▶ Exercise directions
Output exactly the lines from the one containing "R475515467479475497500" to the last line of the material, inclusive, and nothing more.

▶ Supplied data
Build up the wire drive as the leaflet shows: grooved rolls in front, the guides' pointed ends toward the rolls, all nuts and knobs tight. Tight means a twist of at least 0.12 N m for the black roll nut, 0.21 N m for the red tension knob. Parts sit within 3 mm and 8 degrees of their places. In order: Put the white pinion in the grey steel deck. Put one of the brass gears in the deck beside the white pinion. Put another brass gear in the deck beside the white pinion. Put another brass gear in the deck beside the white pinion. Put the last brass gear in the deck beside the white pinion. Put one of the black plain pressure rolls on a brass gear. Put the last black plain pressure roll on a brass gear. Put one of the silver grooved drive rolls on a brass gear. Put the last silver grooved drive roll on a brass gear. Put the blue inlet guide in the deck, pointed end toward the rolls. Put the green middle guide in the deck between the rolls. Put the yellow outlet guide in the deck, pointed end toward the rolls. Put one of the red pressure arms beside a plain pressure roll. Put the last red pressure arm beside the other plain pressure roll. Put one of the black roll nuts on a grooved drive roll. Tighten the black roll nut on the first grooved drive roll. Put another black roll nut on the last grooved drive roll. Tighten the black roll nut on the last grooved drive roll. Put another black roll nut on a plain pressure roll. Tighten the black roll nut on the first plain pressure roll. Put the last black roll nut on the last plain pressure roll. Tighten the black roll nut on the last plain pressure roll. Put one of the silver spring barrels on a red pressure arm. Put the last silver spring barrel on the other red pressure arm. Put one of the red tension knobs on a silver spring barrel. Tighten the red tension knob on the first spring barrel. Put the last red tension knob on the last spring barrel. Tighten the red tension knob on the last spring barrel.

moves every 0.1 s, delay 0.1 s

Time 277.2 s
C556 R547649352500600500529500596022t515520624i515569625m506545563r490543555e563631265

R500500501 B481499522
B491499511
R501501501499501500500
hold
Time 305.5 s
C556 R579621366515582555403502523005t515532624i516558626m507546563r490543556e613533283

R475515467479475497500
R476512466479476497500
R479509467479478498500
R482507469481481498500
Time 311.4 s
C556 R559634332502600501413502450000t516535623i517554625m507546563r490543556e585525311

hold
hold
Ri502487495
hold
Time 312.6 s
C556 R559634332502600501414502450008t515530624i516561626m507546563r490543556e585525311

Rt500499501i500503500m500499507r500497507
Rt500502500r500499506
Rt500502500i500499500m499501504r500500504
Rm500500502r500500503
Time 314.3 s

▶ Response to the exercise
R475515467479475497500
R476512466479476497500
R479509467479478498500
R482507469481481498500
Time 311.4 s
C556 R559634332502600501413502450000t516535623i517554625m507546563r490543556e585525311

hold
hold
Ri502487495
hold
Time 312.6 s
C556 R559634332502600501414502450008t515530624i516561626m507546563r490543556e585525311

Rt500499501i500503500m500499507r500497507
Rt500502500r500499506
Rt500502500i500499500m499501504r500500504
Rm500500502r500500503
Time 314.3 s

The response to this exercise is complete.